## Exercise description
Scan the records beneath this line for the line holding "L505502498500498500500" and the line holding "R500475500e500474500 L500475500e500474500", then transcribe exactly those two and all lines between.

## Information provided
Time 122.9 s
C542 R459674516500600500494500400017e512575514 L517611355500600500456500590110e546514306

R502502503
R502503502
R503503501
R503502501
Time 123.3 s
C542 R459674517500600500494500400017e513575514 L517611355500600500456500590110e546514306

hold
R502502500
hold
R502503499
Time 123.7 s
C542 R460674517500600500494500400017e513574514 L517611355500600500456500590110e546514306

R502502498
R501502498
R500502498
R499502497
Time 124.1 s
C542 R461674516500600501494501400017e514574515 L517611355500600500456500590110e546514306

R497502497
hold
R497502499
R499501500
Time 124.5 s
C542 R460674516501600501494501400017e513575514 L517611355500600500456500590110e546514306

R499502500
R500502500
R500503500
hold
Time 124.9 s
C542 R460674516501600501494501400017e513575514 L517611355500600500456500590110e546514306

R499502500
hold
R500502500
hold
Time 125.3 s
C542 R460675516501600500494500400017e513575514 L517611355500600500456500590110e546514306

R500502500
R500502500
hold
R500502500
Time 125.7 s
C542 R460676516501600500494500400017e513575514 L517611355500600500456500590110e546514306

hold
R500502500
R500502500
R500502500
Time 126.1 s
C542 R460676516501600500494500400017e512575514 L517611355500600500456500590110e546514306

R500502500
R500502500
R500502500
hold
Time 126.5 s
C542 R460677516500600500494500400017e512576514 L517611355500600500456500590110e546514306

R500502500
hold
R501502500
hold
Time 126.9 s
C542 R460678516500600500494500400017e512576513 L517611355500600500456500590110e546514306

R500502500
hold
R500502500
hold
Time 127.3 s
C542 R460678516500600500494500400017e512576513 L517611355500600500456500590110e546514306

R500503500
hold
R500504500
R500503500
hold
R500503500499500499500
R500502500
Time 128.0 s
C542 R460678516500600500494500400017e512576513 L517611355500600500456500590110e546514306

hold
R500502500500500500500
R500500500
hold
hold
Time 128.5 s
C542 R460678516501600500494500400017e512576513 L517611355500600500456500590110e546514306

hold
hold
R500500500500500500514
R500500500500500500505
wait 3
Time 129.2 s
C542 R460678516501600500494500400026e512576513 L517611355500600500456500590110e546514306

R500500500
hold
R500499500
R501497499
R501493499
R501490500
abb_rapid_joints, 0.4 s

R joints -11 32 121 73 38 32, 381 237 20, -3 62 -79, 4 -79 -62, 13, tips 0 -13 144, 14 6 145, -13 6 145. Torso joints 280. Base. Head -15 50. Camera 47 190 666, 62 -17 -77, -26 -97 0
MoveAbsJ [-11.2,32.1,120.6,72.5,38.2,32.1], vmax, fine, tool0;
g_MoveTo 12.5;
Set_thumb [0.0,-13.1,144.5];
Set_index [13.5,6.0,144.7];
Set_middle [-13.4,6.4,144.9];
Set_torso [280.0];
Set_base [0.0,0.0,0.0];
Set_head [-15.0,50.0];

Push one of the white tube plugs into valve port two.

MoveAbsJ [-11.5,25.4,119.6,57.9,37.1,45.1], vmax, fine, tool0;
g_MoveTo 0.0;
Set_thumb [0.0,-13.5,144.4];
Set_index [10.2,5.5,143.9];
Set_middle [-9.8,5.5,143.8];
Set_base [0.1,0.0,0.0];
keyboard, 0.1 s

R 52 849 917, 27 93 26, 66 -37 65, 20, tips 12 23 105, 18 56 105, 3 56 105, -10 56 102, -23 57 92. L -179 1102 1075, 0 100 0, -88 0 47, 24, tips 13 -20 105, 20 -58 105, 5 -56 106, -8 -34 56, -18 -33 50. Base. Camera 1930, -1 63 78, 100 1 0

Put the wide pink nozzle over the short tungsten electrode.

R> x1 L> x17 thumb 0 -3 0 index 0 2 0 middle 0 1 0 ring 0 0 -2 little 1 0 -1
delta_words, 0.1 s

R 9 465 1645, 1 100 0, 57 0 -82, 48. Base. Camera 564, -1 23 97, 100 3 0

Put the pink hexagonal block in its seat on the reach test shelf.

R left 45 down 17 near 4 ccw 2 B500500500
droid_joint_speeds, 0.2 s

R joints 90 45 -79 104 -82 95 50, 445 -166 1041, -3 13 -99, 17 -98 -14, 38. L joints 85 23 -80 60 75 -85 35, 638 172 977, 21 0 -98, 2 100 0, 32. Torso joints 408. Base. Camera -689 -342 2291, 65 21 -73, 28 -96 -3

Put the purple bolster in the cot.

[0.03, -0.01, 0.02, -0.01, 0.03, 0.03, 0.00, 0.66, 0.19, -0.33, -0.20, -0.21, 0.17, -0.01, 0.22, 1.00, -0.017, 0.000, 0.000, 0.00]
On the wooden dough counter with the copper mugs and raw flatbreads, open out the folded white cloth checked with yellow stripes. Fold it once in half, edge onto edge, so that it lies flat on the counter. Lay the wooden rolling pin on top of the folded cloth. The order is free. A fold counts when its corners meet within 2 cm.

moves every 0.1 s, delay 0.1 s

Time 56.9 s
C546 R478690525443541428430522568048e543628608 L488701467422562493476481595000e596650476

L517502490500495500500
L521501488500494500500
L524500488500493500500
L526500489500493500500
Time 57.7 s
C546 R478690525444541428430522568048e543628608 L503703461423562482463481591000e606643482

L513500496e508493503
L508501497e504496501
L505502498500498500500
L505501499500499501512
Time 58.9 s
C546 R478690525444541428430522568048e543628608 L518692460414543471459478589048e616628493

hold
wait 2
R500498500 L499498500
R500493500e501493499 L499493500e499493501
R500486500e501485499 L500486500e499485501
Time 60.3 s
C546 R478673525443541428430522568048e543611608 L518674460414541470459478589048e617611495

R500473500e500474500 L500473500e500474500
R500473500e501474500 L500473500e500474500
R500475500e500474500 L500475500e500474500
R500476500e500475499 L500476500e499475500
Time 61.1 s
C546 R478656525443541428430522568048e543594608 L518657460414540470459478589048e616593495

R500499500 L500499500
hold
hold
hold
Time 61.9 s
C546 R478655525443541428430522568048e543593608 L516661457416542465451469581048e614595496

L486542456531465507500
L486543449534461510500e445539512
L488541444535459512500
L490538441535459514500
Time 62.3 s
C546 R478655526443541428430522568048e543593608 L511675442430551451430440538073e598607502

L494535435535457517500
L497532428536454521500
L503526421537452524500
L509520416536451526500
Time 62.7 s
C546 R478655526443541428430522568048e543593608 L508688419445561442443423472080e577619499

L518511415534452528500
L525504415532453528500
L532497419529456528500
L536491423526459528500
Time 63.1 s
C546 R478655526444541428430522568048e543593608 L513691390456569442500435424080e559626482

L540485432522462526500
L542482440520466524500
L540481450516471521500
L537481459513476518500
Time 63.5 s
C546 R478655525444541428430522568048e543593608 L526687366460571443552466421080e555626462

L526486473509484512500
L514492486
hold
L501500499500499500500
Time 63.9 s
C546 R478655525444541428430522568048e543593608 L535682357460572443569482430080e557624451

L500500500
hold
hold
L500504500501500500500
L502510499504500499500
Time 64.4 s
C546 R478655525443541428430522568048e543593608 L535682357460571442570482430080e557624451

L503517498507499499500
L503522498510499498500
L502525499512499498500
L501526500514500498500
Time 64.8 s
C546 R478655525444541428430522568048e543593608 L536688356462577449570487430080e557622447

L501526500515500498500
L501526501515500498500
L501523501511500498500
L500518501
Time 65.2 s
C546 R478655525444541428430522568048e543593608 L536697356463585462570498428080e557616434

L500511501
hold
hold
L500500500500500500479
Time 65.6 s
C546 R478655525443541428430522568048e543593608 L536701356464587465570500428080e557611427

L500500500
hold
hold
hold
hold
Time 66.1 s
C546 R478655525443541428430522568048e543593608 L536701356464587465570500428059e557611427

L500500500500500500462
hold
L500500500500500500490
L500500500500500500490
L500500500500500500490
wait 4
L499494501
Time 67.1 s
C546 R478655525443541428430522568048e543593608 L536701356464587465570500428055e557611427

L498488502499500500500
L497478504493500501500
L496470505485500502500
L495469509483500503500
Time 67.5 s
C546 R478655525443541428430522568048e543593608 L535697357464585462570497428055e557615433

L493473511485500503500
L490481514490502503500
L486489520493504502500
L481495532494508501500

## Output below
L505502498500498500500
L505501499500499501512
Time 58.9 s
C546 R478690525444541428430522568048e543628608 L518692460414543471459478589048e616628493

hold
wait 2
R500498500 L499498500
R500493500e501493499 L499493500e499493501
R500486500e501485499 L500486500e499485501
Time 60.3 s
C546 R478673525443541428430522568048e543611608 L518674460414541470459478589048e617611495

R500473500e500474500 L500473500e500474500
R500473500e501474500 L500473500e500474500
R500475500e500474500 L500475500e500474500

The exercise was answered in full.